Which of the following is the most effective screening maneuver?
Answer: C - Pulse palpation
Objective: Screen for atrial fibrillation during the physical examination.
Palpating the pulse has been shown to increase the detection rate of atrial fibrillation among adults age 65 years and older.
Palpating the pulse to screen for atrial fibrillation should be included in this patient's physical examination. Palpating the pulse has been shown to increase atrial fibrillation case finding among adults age 65 years and older. A cluster-randomized trial of more than 14,000 patients found that detection of new cases of atrial fibrillation was 1.64% per year in patients randomized to receive opportunistic screening (pulse taking and invitation for electrocardiography if the pulse was irregular) compared with 1.04% in patients randomized to receive no active screening.

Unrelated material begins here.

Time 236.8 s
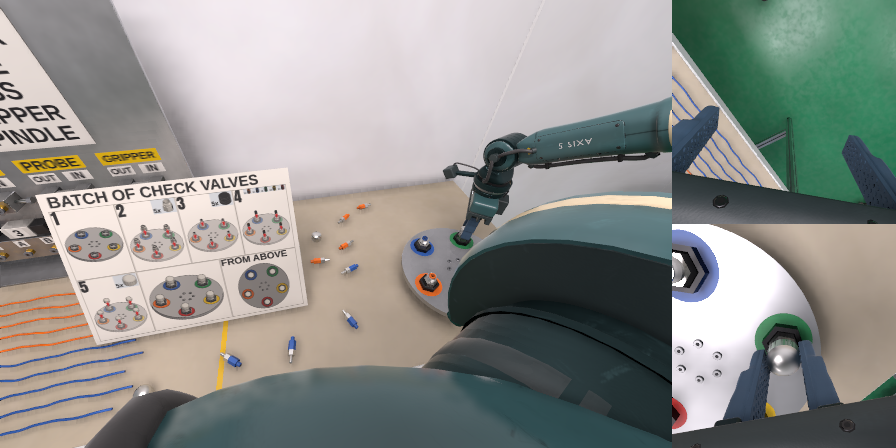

Abdominal palpation for the detection of abdominal aortic aneurysm (AAA) has been shown to have poor reliability. Ultrasonography is the preferred screening test for detection of AAA because it is noninvasive, easy to implement, and has excellent sensitivity and specificity. The U.S. Preventive Services Task Force (USPSTF) recommends one-time screening for AAA with abdominal ultrasonography in all men aged 65 to 75 years who have smoked at least 100 cigarettes in their lifetime and selective screening in men in this age group who have never smoked.

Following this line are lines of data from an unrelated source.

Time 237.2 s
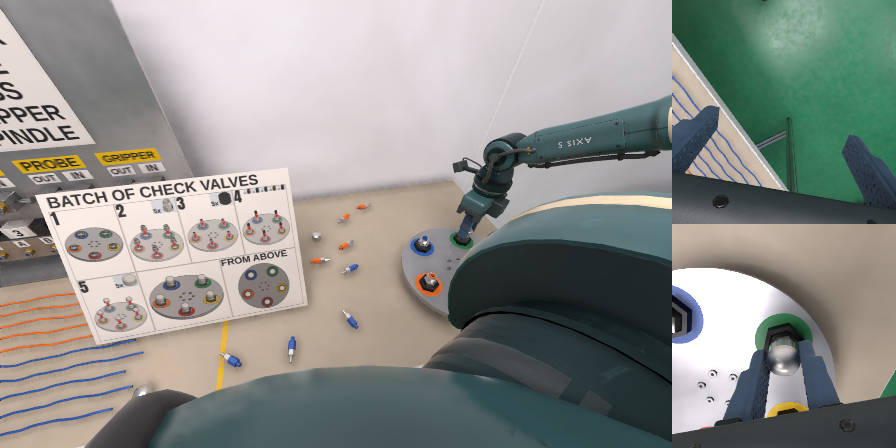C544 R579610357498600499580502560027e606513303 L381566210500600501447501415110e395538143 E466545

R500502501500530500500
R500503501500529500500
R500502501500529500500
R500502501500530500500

Carotid artery auscultation of bruits for detection of carotid stenosis has also been shown to have poor accuracy. Although ultrasonography has higher sensitivity and specificity than auscultation, the USPSTF recommends against screening for carotid stenosis in adults, as the harms of screening outweigh the benefits.
The USPSTF recommends against routine testicular examination for the purposes of cancer screening, primarily due to the low incidence and high survival rate of patients with testicular cancer, even when it is clinically detected. Harms associated with testicular cancer screening include false-positive results and unnecessary anxiety.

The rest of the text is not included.